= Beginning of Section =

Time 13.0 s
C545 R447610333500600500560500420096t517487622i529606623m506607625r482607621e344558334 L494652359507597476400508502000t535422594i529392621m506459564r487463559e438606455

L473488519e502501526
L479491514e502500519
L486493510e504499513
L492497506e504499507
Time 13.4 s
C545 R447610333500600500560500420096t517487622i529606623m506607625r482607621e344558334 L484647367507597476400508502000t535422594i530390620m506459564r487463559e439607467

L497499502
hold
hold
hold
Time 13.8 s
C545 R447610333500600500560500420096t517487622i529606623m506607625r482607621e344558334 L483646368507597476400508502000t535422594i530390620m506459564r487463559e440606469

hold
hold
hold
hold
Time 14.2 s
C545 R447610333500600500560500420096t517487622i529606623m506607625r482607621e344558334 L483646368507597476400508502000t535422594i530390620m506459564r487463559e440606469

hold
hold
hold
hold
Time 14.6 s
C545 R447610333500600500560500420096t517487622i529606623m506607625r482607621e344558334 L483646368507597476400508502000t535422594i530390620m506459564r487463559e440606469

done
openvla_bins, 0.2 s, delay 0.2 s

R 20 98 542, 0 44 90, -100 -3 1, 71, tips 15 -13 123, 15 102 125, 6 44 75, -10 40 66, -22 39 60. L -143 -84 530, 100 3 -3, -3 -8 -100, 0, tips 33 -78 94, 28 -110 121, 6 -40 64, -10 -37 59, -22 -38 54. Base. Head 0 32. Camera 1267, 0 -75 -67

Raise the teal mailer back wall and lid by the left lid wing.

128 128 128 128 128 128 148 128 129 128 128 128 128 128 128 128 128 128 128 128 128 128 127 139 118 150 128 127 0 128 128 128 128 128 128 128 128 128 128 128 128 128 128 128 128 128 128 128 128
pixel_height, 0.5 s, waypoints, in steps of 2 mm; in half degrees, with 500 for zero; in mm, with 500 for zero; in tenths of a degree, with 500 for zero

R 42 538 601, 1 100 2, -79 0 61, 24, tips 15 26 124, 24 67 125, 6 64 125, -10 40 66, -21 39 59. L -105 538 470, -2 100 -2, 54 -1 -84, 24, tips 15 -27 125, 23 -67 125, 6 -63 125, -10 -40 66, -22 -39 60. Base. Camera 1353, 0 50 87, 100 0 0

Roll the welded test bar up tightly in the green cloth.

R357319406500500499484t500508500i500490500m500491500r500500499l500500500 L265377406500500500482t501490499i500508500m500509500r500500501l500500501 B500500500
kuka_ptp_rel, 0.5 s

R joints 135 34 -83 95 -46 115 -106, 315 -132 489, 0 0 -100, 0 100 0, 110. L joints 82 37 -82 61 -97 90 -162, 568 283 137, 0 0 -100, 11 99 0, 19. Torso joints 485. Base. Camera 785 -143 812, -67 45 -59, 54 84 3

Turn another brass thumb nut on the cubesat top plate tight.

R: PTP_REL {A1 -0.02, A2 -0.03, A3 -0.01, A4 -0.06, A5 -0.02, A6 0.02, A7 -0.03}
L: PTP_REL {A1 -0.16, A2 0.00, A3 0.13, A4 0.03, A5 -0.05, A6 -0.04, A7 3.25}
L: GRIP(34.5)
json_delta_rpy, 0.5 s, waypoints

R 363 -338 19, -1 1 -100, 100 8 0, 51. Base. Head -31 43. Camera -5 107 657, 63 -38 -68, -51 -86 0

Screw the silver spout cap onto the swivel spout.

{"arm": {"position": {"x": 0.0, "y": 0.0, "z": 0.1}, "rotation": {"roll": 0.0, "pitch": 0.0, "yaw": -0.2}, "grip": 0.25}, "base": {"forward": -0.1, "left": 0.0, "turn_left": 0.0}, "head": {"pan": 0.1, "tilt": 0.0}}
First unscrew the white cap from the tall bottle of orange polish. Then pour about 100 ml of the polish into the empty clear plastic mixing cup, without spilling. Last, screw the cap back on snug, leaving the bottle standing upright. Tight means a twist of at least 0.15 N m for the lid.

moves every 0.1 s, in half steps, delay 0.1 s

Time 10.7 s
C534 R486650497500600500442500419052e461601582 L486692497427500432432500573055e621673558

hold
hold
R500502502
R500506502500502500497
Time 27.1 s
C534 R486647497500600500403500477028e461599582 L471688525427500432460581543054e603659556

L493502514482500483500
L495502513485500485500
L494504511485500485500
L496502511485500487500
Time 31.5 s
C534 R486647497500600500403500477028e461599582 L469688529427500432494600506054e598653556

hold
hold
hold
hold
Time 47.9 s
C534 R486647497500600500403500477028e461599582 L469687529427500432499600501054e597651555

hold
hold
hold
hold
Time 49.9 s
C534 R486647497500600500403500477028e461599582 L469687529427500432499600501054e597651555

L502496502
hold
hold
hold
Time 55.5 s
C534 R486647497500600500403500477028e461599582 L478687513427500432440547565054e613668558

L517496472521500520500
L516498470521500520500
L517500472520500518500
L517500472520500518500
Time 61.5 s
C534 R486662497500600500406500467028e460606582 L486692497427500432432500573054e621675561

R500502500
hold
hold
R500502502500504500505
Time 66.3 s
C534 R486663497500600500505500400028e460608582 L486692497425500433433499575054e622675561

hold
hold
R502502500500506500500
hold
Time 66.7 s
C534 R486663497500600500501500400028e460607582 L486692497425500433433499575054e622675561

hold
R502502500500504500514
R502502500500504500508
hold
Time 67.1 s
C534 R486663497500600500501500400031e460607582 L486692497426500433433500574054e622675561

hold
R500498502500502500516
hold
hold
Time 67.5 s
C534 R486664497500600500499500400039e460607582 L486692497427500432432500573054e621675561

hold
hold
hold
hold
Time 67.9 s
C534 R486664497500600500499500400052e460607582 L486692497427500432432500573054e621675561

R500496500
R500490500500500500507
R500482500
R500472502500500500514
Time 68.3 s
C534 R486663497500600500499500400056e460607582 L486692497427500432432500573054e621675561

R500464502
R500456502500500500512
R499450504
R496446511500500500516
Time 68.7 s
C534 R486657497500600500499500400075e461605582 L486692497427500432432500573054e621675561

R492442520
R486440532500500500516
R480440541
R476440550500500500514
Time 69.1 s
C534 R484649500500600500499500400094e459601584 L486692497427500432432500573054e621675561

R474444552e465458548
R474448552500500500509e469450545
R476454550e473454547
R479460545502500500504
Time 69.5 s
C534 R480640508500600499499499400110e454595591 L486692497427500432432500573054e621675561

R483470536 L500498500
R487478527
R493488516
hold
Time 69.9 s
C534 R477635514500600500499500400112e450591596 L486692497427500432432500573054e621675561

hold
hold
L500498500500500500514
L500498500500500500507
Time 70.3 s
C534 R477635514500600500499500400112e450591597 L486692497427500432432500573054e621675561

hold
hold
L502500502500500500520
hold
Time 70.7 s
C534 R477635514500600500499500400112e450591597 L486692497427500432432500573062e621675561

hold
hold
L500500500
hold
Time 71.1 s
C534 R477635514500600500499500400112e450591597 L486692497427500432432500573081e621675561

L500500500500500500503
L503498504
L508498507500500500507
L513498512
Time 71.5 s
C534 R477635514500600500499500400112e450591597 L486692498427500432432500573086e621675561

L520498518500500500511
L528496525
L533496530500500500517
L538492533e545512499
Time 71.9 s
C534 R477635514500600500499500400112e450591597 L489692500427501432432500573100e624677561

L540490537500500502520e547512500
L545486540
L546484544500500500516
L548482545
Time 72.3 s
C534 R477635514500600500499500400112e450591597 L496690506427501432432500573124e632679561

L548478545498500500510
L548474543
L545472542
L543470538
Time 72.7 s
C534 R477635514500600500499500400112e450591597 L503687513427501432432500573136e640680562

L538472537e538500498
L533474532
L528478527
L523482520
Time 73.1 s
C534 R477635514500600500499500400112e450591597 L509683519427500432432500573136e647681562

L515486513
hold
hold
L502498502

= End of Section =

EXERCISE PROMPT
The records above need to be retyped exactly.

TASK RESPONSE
Time 13.0 s
C545 R447610333500600500560500420096t517487622i529606623m506607625r482607621e344558334 L494652359507597476400508502000t535422594i529392621m506459564r487463559e438606455

L473488519e502501526
L479491514e502500519
L486493510e504499513
L492497506e504499507
Time 13.4 s
C545 R447610333500600500560500420096t517487622i529606623m506607625r482607621e344558334 L484647367507597476400508502000t535422594i530390620m506459564r487463559e439607467

L497499502
hold
hold
hold
Time 13.8 s
C545 R447610333500600500560500420096t517487622i529606623m506607625r482607621e344558334 L483646368507597476400508502000t535422594i530390620m506459564r487463559e440606469

hold
hold
hold
hold
Time 14.2 s
C545 R447610333500600500560500420096t517487622i529606623m506607625r482607621e344558334 L483646368507597476400508502000t535422594i530390620m506459564r487463559e440606469

hold
hold
hold
hold
Time 14.6 s
C545 R447610333500600500560500420096t517487622i529606623m506607625r482607621e344558334 L483646368507597476400508502000t535422594i530390620m506459564r487463559e440606469

done
openvla_bins, 0.2 s, delay 0.2 s

R 20 98 542, 0 44 90, -100 -3 1, 71, tips 15 -13 123, 15 102 125, 6 44 75, -10 40 66, -22 39 60. L -143 -84 530, 100 3 -3, -3 -8 -100, 0, tips 33 -78 94, 28 -110 121, 6 -40 64, -10 -37 59, -22 -38 54. Base. Head 0 32. Camera 1267, 0 -75 -67

Raise the teal mailer back wall and lid by the left lid wing.

128 128 128 128 128 128 148 128 129 128 128 128 128 128 128 128 128 128 128 128 128 128 127 139 118 150 128 127 0 128 128 128 128 128 128 128 128 128 128 128 128 128 128 128 128 128 128 128 128
pixel_height, 0.5 s, waypoints, in steps of 2 mm; in half degrees, with 500 for zero; in mm, with 500 for zero; in tenths of a degree, with 500 for zero

R 42 538 601, 1 100 2, -79 0 61, 24, tips 15 26 124, 24 67 125, 6 64 125, -10 40 66, -21 39 59. L -105 538 470, -2 100 -2, 54 -1 -84, 24, tips 15 -27 125, 23 -67 125, 6 -63 125, -10 -40 66, -22 -39 60. Base. Camera 1353, 0 50 87, 100 0 0

Roll the welded test bar up tightly in the green cloth.

R357319406500500499484t500508500i500490500m500491500r500500499l500500500 L265377406500500500482t501490499i500508500m500509500r500500501l500500501 B500500500
kuka_ptp_rel, 0.5 s

R joints 135 34 -83 95 -46 115 -106, 315 -132 489, 0 0 -100, 0 100 0, 110. L joints 82 37 -82 61 -97 90 -162, 568 283 137, 0 0 -100, 11 99 0, 19. Torso joints 485. Base. Camera 785 -143 812, -67 45 -59, 54 84 3

Turn another brass thumb nut on the cubesat top plate tight.

R: PTP_REL {A1 -0.02, A2 -0.03, A3 -0.01, A4 -0.06, A5 -0.02, A6 0.02, A7 -0.03}
L: PTP_REL {A1 -0.16, A2 0.00, A3 0.13, A4 0.03, A5 -0.05, A6 -0.04, A7 3.25}
L: GRIP(34.5)
json_delta_rpy, 0.5 s, waypoints

R 363 -338 19, -1 1 -100, 100 8 0, 51. Base. Head -31 43. Camera -5 107 657, 63 -38 -68, -51 -86 0

Screw the silver spout cap onto the swivel spout.

{"arm": {"position": {"x": 0.0, "y": 0.0, "z": 0.1}, "rotation": {"roll": 0.0, "pitch": 0.0, "yaw": -0.2}, "grip": 0.25}, "base": {"forward": -0.1, "left": 0.0, "turn_left": 0.0}, "head": {"pan": 0.1, "tilt": 0.0}}
First unscrew the white cap from the tall bottle of orange polish. Then pour about 100 ml of the polish into the empty clear plastic mixing cup, without spilling. Last, screw the cap back on snug, leaving the bottle standing upright. Tight means a twist of at least 0.15 N m for the lid.

moves every 0.1 s, in half steps, delay 0.1 s

Time 10.7 s
C534 R486650497500600500442500419052e461601582 L486692497427500432432500573055e621673558

hold
hold
R500502502
R500506502500502500497
Time 27.1 s
C534 R486647497500600500403500477028e461599582 L471688525427500432460581543054e603659556

L493502514482500483500
L495502513485500485500
L494504511485500485500
L496502511485500487500
Time 31.5 s
C534 R486647497500600500403500477028e461599582 L469688529427500432494600506054e598653556

hold
hold
hold
hold
Time 47.9 s
C534 R486647497500600500403500477028e461599582 L469687529427500432499600501054e597651555

hold
hold
hold
hold
Time 49.9 s
C534 R486647497500600500403500477028e461599582 L469687529427500432499600501054e597651555

L502496502
hold
hold
hold
Time 55.5 s
C534 R486647497500600500403500477028e461599582 L478687513427500432440547565054e613668558

L517496472521500520500
L516498470521500520500
L517500472520500518500
L517500472520500518500
Time 61.5 s
C534 R486662497500600500406500467028e460606582 L486692497427500432432500573054e621675561

R500502500
hold
hold
R500502502500504500505
Time 66.3 s
C534 R486663497500600500505500400028e460608582 L486692497425500433433499575054e622675561

hold
hold
R502502500500506500500
hold
Time 66.7 s
C534 R486663497500600500501500400028e460607582 L486692497425500433433499575054e622675561

hold
R502502500500504500514
R502502500500504500508
hold
Time 67.1 s
C534 R486663497500600500501500400031e460607582 L486692497426500433433500574054e622675561

hold
R500498502500502500516
hold
hold
Time 67.5 s
C534 R486664497500600500499500400039e460607582 L486692497427500432432500573054e621675561

hold
hold
hold
hold
Time 67.9 s
C534 R486664497500600500499500400052e460607582 L486692497427500432432500573054e621675561

R500496500
R500490500500500500507
R500482500
R500472502500500500514
Time 68.3 s
C534 R486663497500600500499500400056e460607582 L486692497427500432432500573054e621675561

R500464502
R500456502500500500512
R499450504
R496446511500500500516
Time 68.7 s
C534 R486657497500600500499500400075e461605582 L486692497427500432432500573054e621675561

R492442520
R486440532500500500516
R480440541
R476440550500500500514
Time 69.1 s
C534 R484649500500600500499500400094e459601584 L486692497427500432432500573054e621675561

R474444552e465458548
R474448552500500500509e469450545
R476454550e473454547
R479460545502500500504
Time 69.5 s
C534 R480640508500600499499499400110e454595591 L486692497427500432432500573054e621675561

R483470536 L500498500
R487478527
R493488516
hold
Time 69.9 s
C534 R477635514500600500499500400112e450591596 L486692497427500432432500573054e621675561

hold
hold
L500498500500500500514
L500498500500500500507
Time 70.3 s
C534 R477635514500600500499500400112e450591597 L486692497427500432432500573054e621675561

hold
hold
L502500502500500500520
hold
Time 70.7 s
C534 R477635514500600500499500400112e450591597 L486692497427500432432500573062e621675561

hold
hold
L500500500
hold
Time 71.1 s
C534 R477635514500600500499500400112e450591597 L486692497427500432432500573081e621675561

L500500500500500500503
L503498504
L508498507500500500507
L513498512
Time 71.5 s
C534 R477635514500600500499500400112e450591597 L486692498427500432432500573086e621675561

L520498518500500500511
L528496525
L533496530500500500517
L538492533e545512499
Time 71.9 s
C534 R477635514500600500499500400112e450591597 L489692500427501432432500573100e624677561

L540490537500500502520e547512500
L545486540
L546484544500500500516
L548482545
Time 72.3 s
C534 R477635514500600500499500400112e450591597 L496690506427501432432500573124e632679561

L548478545498500500510
L548474543
L545472542
L543470538
Time 72.7 s
C534 R477635514500600500499500400112e450591597 L503687513427501432432500573136e640680562

L538472537e538500498
L533474532
L528478527
L523482520
Time 73.1 s
C534 R477635514500600500499500400112e450591597 L509683519427500432432500573136e647681562

L515486513
hold
hold
L502498502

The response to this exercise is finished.